Each of the factors in eqn 8 defines a surface in the space of vectors k — the surface of wave normals. The first factor defines a sphere and the second defines an ellipsoid. Therefore, for each direction of the wave normal, two wavevectors k are allowed. Values of k on the sphere correspond to the ordinary rays while values on the ellipsoid correspond to the extraordinary rays.

For a biaxial material, eqn (7) cannot be factorized in the same way, and describes a more complicated pair of wave-normal surfaces.[5]

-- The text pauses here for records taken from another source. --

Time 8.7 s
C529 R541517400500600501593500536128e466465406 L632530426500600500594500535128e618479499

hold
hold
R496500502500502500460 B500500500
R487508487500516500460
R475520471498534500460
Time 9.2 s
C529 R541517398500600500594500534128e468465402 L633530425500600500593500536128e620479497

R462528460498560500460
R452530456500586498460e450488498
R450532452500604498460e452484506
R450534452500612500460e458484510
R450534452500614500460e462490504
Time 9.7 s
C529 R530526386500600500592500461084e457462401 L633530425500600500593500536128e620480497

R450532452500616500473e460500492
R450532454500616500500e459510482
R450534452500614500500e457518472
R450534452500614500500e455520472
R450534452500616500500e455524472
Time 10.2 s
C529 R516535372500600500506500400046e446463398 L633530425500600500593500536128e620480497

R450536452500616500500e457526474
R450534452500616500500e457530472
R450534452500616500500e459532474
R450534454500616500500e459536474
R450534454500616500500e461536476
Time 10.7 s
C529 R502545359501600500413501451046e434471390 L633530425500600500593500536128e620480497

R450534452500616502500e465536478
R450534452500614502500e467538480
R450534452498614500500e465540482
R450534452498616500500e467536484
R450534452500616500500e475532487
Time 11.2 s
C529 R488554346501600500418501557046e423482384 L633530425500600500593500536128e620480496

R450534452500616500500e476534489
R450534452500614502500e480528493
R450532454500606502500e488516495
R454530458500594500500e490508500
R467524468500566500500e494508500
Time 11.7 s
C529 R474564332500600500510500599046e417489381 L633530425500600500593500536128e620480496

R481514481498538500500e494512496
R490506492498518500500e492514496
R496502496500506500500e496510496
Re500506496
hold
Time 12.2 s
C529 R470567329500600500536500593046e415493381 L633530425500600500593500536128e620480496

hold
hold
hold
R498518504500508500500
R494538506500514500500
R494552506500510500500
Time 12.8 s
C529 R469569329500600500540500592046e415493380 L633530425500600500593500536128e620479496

Birefringence is often measured for rays propagating along one of the optical axes (or measured in a two-dimensional material). In this case, n has two eigenvalues which can be labeled n1 and n2. n can be diagonalized by:

 $\mathbf{n} = \mathbf{R(\chi)} \cdot \begin{bmatrix} n_1 & 0 \\ 0 & n_2 \end{bmatrix} \cdot \mathbf{R(\chi)}^\textrm{T}$ (9)

where R(χ) is the rotation matrix through an angle χ. Rather than specifying the complete tensor n, we may now simply specify the magnitude of the birefringence Δn, and extinction angle χ, where Δn = n1 − n2.